While other kids were staking out stores and malls during Black Friday with their families, my mother would sit my sister and me down to wrap our small bodies with the traditional Hmong clothes she had spent the entire year preparing. She told us the same story, year after year, to garner guilt but also to tell us how fortunate we were to have in our possession, our own outfits. I also think she shared it to tell us how important it would be to us once we became women and no longer had her in our lives.
My mother died when I was a baby so I never knew her. But I still miss her everyday. My father remarried soon after and had a new family. The second wife was good to me but she never loved me like her own. Every New Year I would watch other girls, who had mothers, dress up and partake in traditional courting. It made me so sad because I wanted nice clothes too. But more importantly, I wanted a mother who would stand behind me and fix my skirt and blouse, or my xauv and my headdress. I didn't have a mother to prepare anything for me.
Then she'd take her knuckles and smack me on the head because I always started whining and crying, halfway through her story, about how I was tired or how she was wrapping the skirt and sashes too tightly. I remember crying so hard one time that I couldn't breathe anymore because she had squeezed me into my dress so tightly. Those knuckle-smacks weren't a joke. I was such a brat.
I Facetimed my mom the other night and she told me that if our xauv were ever misplaced, lost, or stolen, she would just give up life and cry. I swear to baby jesus those were her exact words.
My mother's the furthest thing from being materialistic. She's always told me, "Once I'm gone, I want you to have more than the memories of the few years I had with you." She has worked her entire life to be able to provide for her children, specifically her daughters so we would have a piece of her hard work once we started our own families or once she was no longer around. It's not just any piece of gold or silver; it's an heirloom.
And I think ultimately, she doesn't want us to feel the way she felt as a mother-less child.
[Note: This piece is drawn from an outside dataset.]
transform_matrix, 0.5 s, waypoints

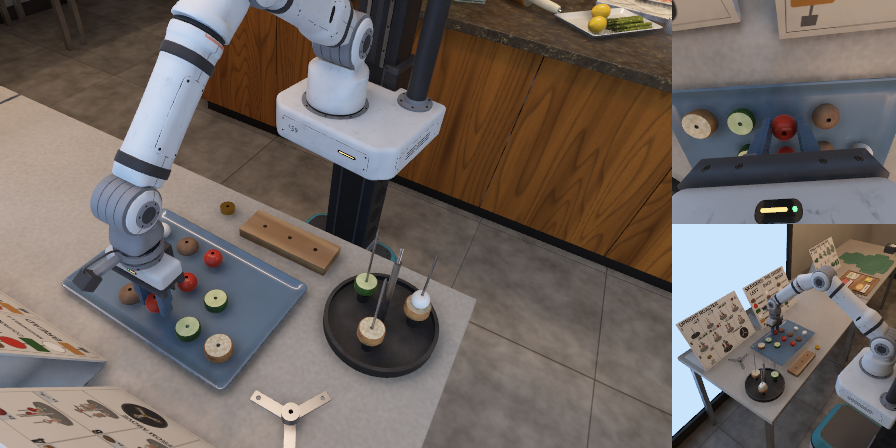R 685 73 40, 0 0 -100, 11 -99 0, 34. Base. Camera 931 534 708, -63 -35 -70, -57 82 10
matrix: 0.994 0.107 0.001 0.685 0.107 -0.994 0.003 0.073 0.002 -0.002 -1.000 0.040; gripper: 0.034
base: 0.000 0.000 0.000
Then I thought of all the times she was able to dress us in our Hmong garb. It's probably been less than 20 times. It wasn't until I left home that I realized the importance of my roots and how it was important to my parents, especially my mother. This made me really sad and I may or may not have ugly-girl cried in my room.
A few years ago, before a trip home for Thanksgiving, I asked her to prepare an outfit for me. She asked me which one I wanted to wear and if I wanted to dress up for all the days of the New Year. She sounded so excited. And quite honestly, I think that Thanksgiving weekend was probably one of the best memories I'll ever have with my mother.
I used to hope that I'd never grow up to be like my mother but as I'm getting older, she's the kind of woman and mother I hope to become. Except my children are probably going to be ten times as obnoxious as me. Lawwd, teach me patience.

A traditional xauv. It looks heavier than you think it does. I remember getting bruises on the back of my neck from wearing mine.